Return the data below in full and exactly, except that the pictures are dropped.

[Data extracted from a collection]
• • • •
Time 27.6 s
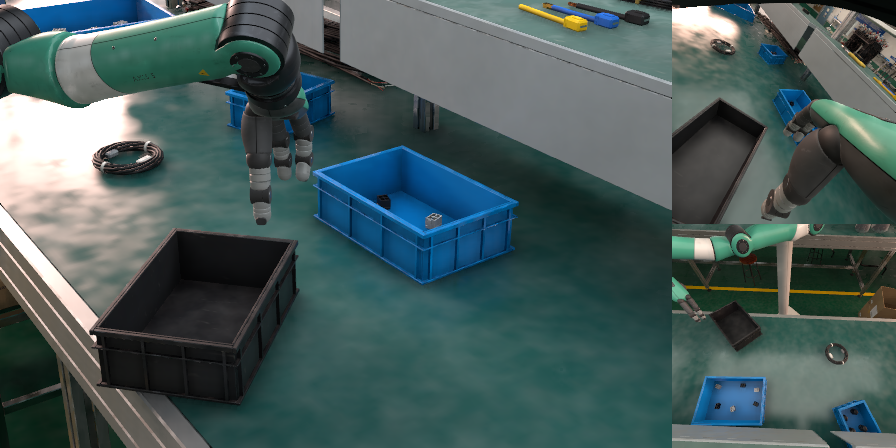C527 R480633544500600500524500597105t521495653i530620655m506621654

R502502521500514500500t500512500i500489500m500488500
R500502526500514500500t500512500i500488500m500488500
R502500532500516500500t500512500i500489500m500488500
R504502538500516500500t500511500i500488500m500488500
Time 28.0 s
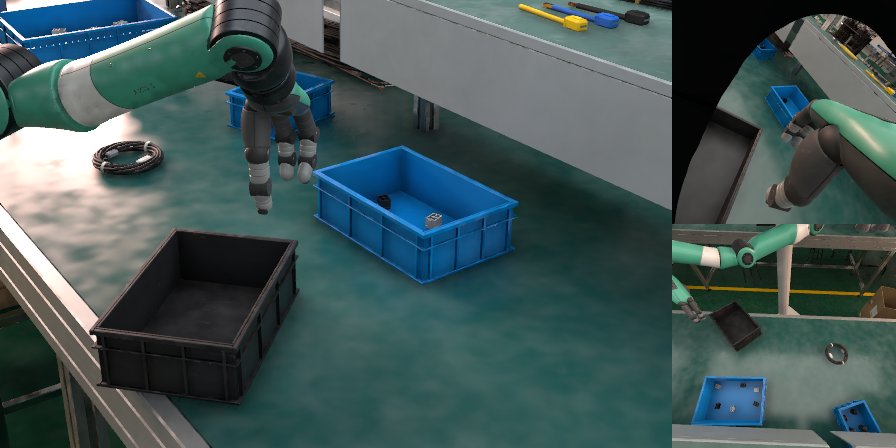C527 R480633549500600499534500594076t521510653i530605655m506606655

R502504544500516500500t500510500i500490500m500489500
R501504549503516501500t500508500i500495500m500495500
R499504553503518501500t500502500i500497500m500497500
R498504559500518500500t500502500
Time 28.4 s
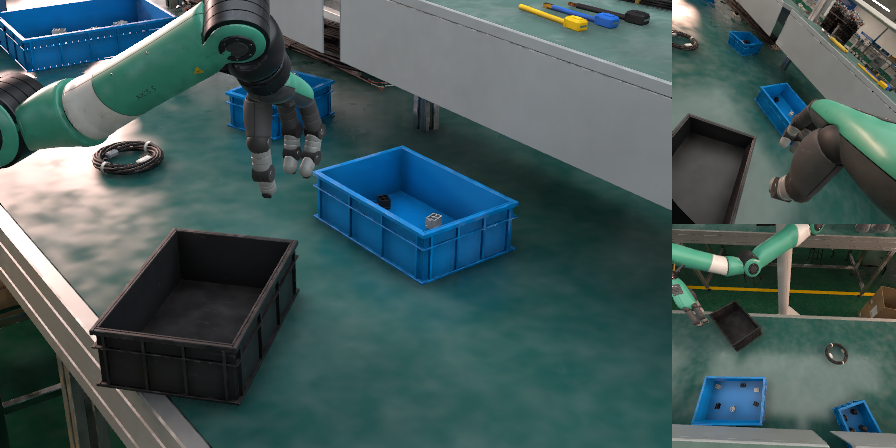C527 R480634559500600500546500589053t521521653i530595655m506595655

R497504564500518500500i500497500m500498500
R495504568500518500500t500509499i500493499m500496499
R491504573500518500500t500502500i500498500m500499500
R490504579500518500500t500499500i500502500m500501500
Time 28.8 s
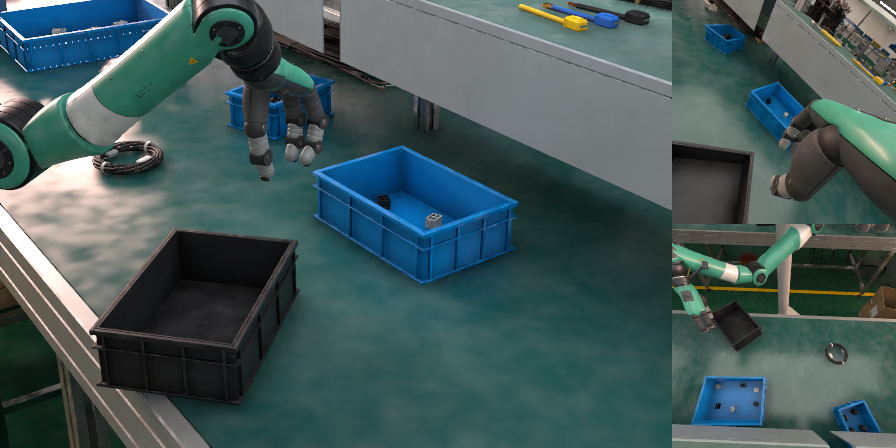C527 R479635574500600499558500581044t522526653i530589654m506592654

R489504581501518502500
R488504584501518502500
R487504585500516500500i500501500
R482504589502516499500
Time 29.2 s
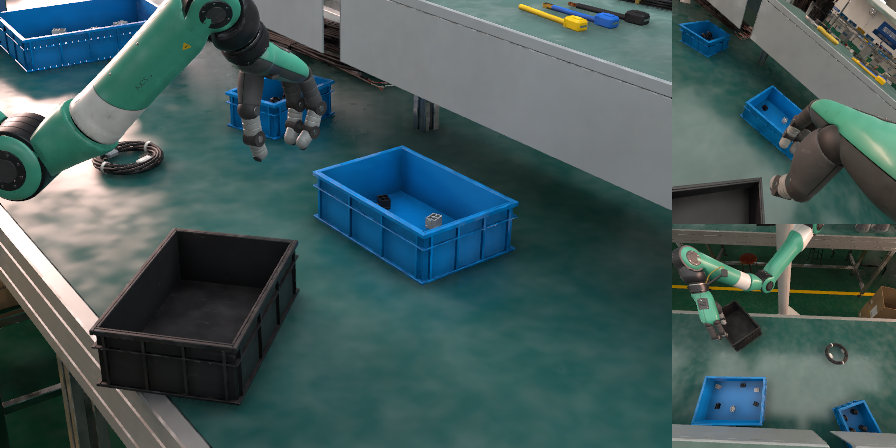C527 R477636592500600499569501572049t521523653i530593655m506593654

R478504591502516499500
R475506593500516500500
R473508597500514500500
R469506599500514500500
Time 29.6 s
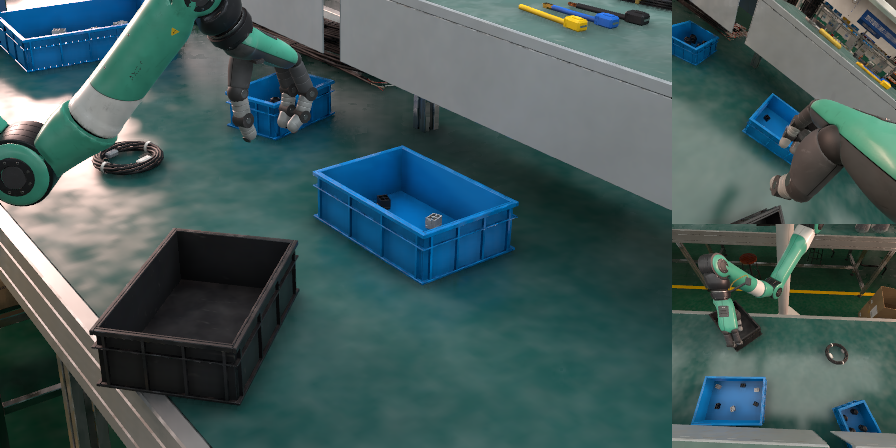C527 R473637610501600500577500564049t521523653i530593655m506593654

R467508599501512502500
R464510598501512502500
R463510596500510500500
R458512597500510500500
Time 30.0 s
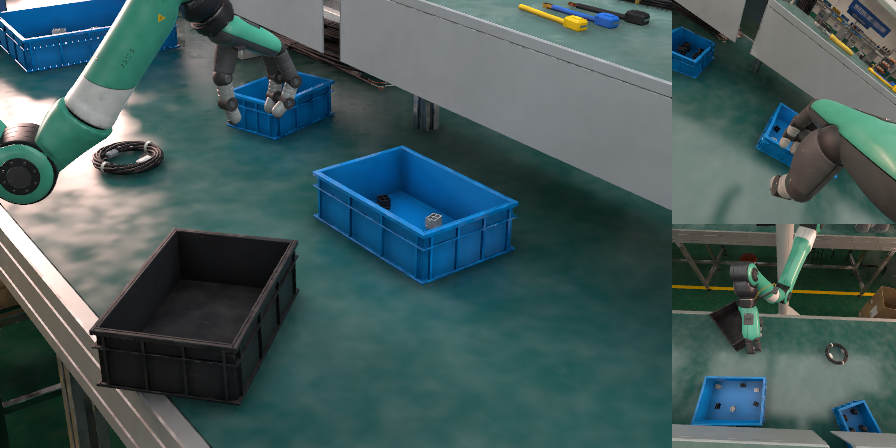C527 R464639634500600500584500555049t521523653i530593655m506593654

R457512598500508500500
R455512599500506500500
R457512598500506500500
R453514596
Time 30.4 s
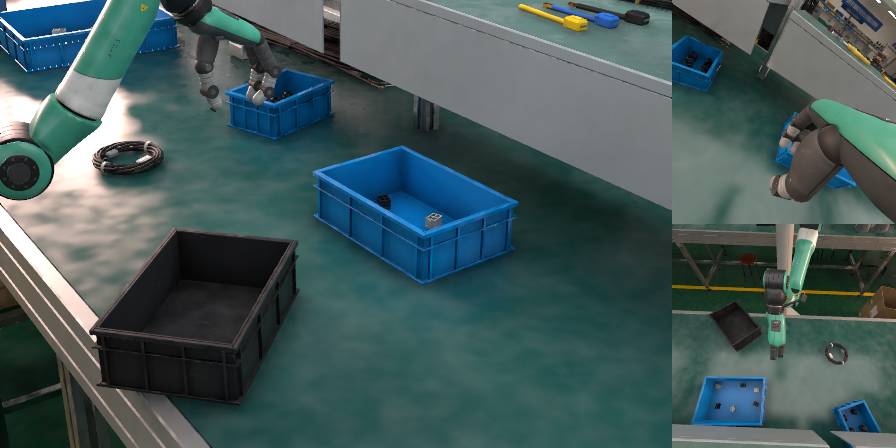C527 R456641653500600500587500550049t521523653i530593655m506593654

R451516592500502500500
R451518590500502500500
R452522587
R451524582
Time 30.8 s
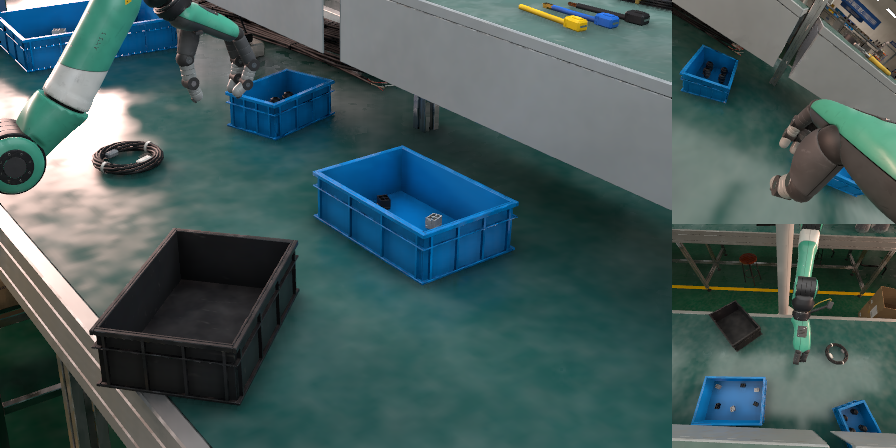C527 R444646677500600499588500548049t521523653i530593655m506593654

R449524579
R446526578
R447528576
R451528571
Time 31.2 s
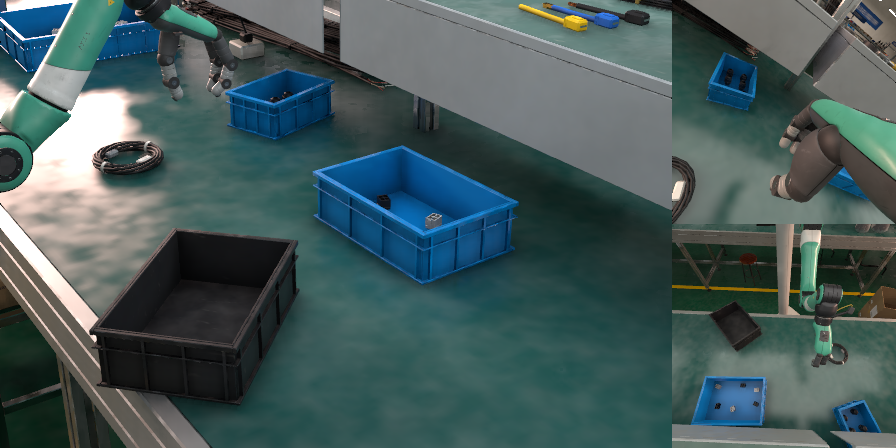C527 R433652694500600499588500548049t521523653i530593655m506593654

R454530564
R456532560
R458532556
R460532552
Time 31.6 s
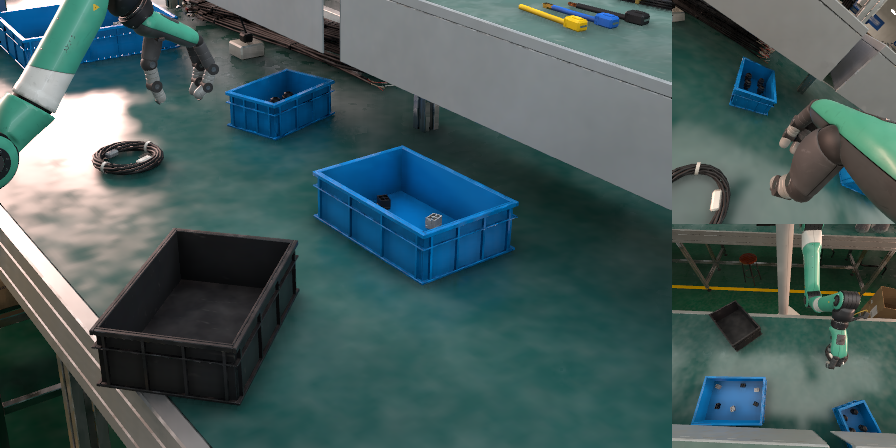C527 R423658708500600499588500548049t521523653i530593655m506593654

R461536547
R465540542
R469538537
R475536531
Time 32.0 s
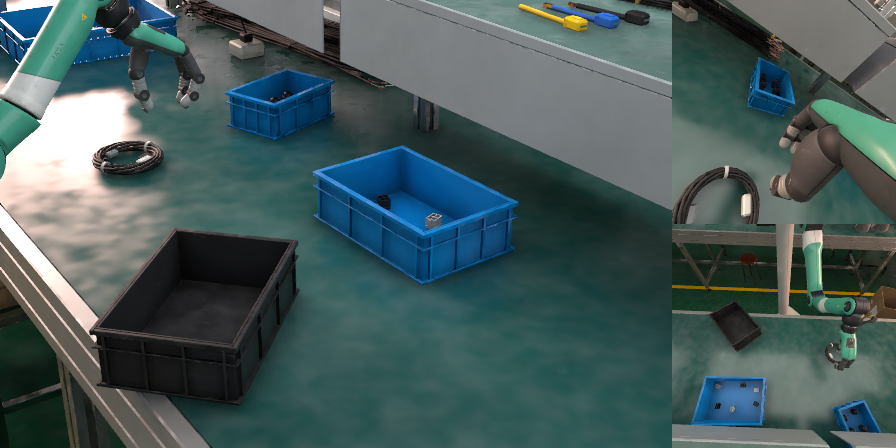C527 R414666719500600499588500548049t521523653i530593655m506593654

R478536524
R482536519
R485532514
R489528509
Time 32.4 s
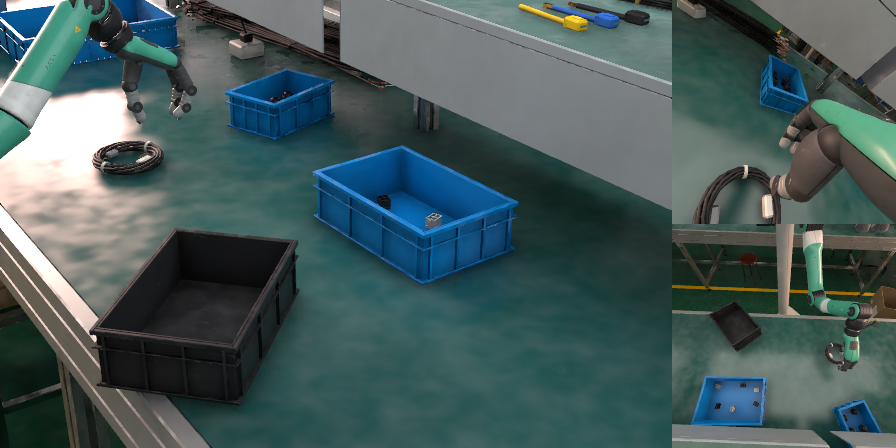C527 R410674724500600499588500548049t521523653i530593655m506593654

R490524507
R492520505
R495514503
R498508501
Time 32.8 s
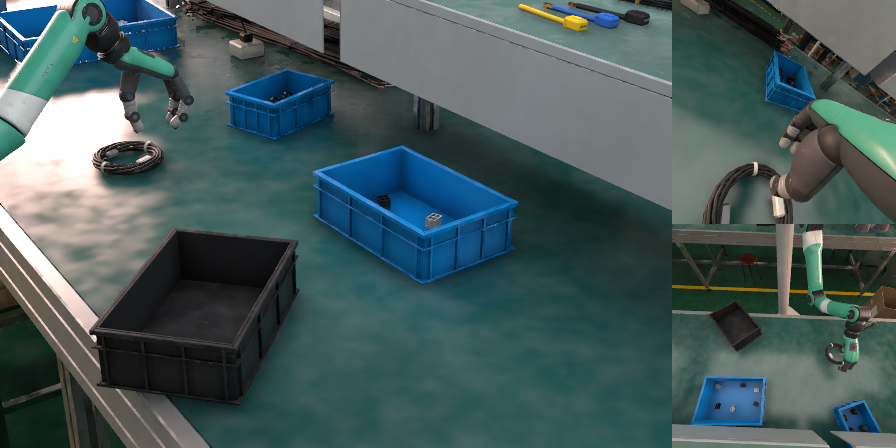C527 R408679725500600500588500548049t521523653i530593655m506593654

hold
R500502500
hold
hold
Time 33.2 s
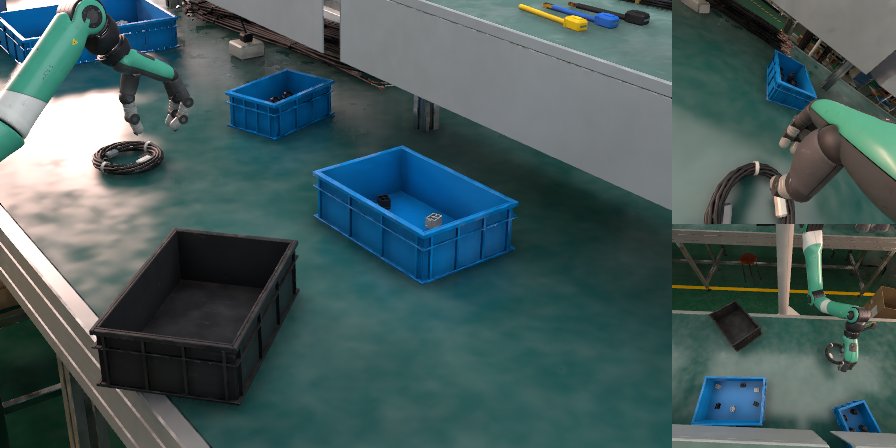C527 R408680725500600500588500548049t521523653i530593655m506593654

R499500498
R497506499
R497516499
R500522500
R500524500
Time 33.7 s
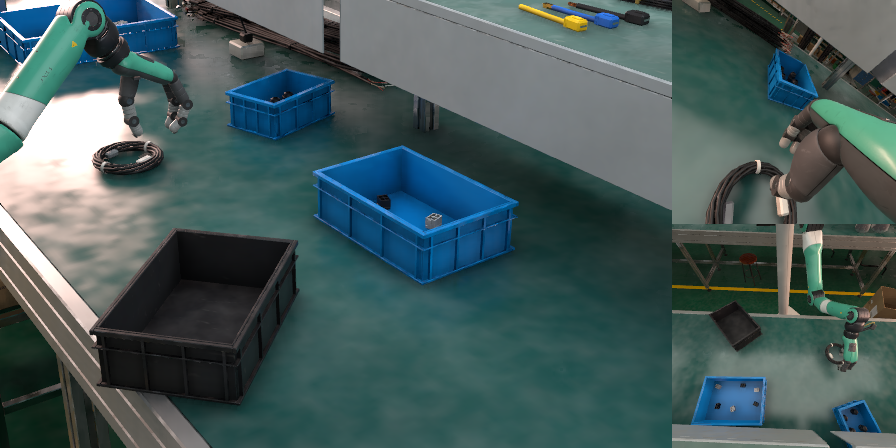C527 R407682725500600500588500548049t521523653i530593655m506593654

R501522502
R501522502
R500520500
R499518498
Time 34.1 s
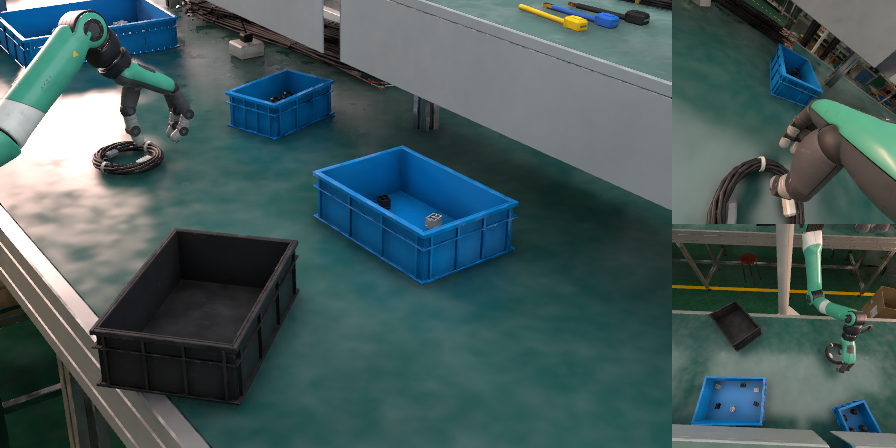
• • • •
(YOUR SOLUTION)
Time 27.6 s
C527 R480633544500600500524500597105t521495653i530620655m506621654

R502502521500514500500t500512500i500489500m500488500
R500502526500514500500t500512500i500488500m500488500
R502500532500516500500t500512500i500489500m500488500
R504502538500516500500t500511500i500488500m500488500
Time 28.0 s
C527 R480633549500600499534500594076t521510653i530605655m506606655

R502504544500516500500t500510500i500490500m500489500
R501504549503516501500t500508500i500495500m500495500
R499504553503518501500t500502500i500497500m500497500
R498504559500518500500t500502500
Time 28.4 s
C527 R480634559500600500546500589053t521521653i530595655m506595655

R497504564500518500500i500497500m500498500
R495504568500518500500t500509499i500493499m500496499
R491504573500518500500t500502500i500498500m500499500
R490504579500518500500t500499500i500502500m500501500
Time 28.8 s
C527 R479635574500600499558500581044t522526653i530589654m506592654

R489504581501518502500
R488504584501518502500
R487504585500516500500i500501500
R482504589502516499500
Time 29.2 s
C527 R477636592500600499569501572049t521523653i530593655m506593654

R478504591502516499500
R475506593500516500500
R473508597500514500500
R469506599500514500500
Time 29.6 s
C527 R473637610501600500577500564049t521523653i530593655m506593654

R467508599501512502500
R464510598501512502500
R463510596500510500500
R458512597500510500500
Time 30.0 s
C527 R464639634500600500584500555049t521523653i530593655m506593654

R457512598500508500500
R455512599500506500500
R457512598500506500500
R453514596
Time 30.4 s
C527 R456641653500600500587500550049t521523653i530593655m506593654

R451516592500502500500
R451518590500502500500
R452522587
R451524582
Time 30.8 s
C527 R444646677500600499588500548049t521523653i530593655m506593654

R449524579
R446526578
R447528576
R451528571
Time 31.2 s
C527 R433652694500600499588500548049t521523653i530593655m506593654

R454530564
R456532560
R458532556
R460532552
Time 31.6 s
C527 R423658708500600499588500548049t521523653i530593655m506593654

R461536547
R465540542
R469538537
R475536531
Time 32.0 s
C527 R414666719500600499588500548049t521523653i530593655m506593654

R478536524
R482536519
R485532514
R489528509
Time 32.4 s
C527 R410674724500600499588500548049t521523653i530593655m506593654

R490524507
R492520505
R495514503
R498508501
Time 32.8 s
C527 R408679725500600500588500548049t521523653i530593655m506593654

hold
R500502500
hold
hold
Time 33.2 s
C527 R408680725500600500588500548049t521523653i530593655m506593654

R499500498
R497506499
R497516499
R500522500
R500524500
Time 33.7 s
C527 R407682725500600500588500548049t521523653i530593655m506593654

R501522502
R501522502
R500520500
R499518498
Time 34.1 s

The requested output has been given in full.